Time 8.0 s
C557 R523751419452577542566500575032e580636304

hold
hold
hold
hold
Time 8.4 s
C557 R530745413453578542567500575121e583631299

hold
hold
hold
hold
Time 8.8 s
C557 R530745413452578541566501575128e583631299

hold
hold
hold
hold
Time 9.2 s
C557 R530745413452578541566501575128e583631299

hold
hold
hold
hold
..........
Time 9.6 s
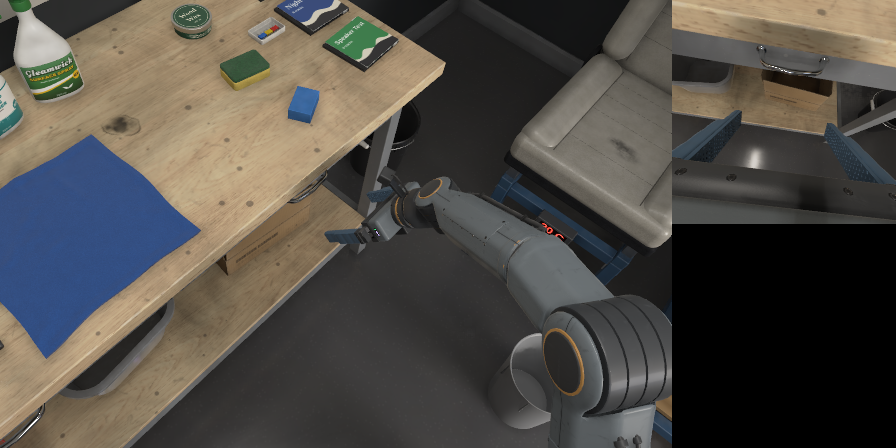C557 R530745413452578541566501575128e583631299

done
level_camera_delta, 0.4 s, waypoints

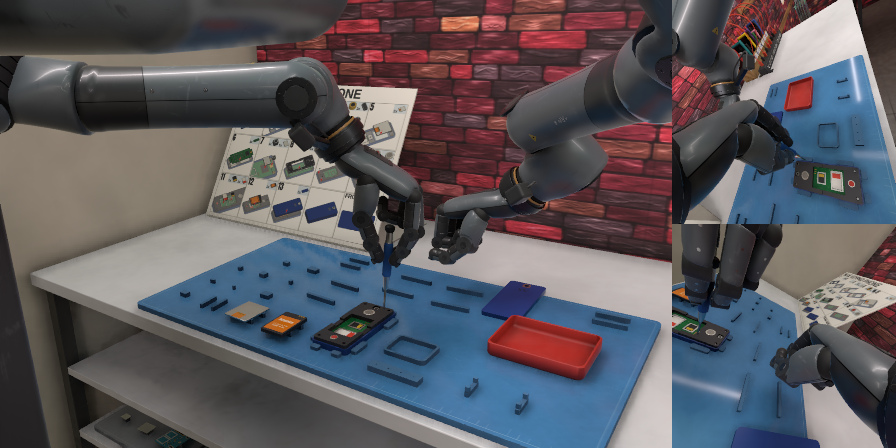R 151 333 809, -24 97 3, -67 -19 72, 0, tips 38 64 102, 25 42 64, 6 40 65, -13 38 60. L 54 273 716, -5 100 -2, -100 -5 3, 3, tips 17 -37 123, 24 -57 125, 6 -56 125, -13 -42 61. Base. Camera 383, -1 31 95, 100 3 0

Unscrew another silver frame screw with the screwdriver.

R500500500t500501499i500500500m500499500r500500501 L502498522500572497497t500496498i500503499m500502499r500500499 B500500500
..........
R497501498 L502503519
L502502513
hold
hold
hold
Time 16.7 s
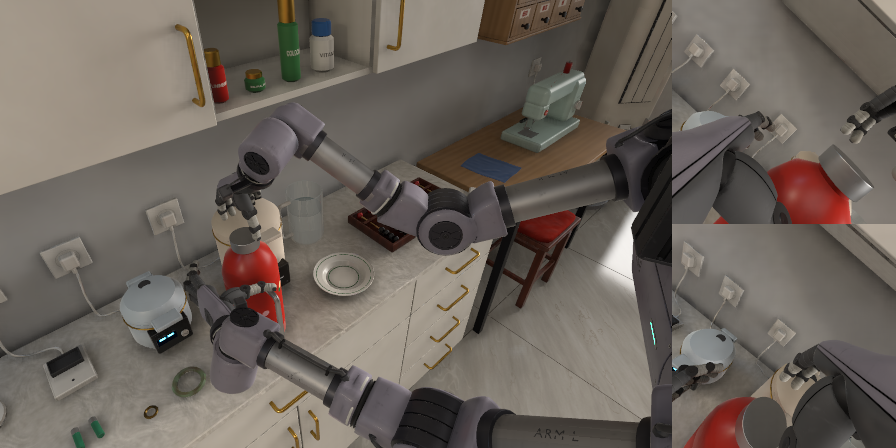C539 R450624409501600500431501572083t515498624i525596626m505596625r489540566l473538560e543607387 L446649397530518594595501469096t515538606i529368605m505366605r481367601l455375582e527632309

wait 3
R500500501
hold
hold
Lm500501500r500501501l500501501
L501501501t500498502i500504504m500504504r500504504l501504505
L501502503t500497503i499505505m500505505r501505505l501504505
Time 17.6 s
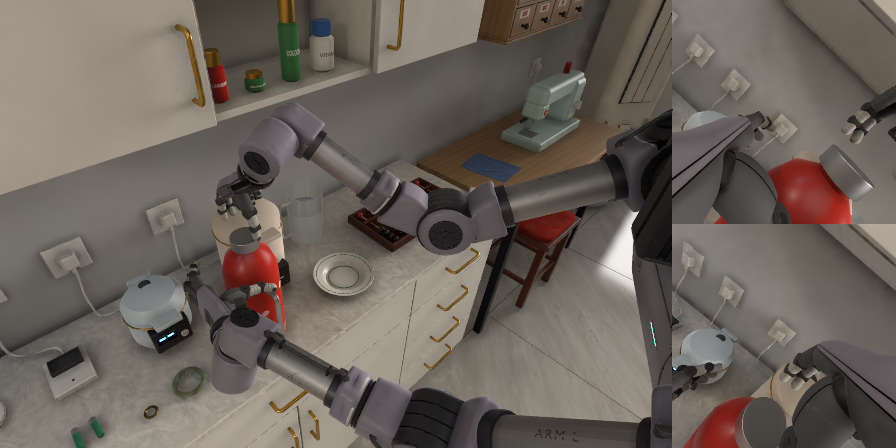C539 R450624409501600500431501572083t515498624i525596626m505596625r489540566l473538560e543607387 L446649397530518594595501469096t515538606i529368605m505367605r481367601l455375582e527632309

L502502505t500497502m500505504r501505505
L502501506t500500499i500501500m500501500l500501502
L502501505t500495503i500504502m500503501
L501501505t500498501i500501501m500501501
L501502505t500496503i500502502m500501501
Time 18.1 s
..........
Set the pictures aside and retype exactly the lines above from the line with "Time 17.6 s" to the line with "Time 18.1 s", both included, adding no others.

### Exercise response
Time 17.6 s
C539 R450624409501600500431501572083t515498624i525596626m505596625r489540566l473538560e543607387 L446649397530518594595501469096t515538606i529368605m505367605r481367601l455375582e527632309

L502502505t500497502m500505504r501505505
L502501506t500500499i500501500m500501500l500501502
L502501505t500495503i500504502m500503501
L501501505t500498501i500501501m500501501
L501502505t500496503i500502502m500501501
Time 18.1 s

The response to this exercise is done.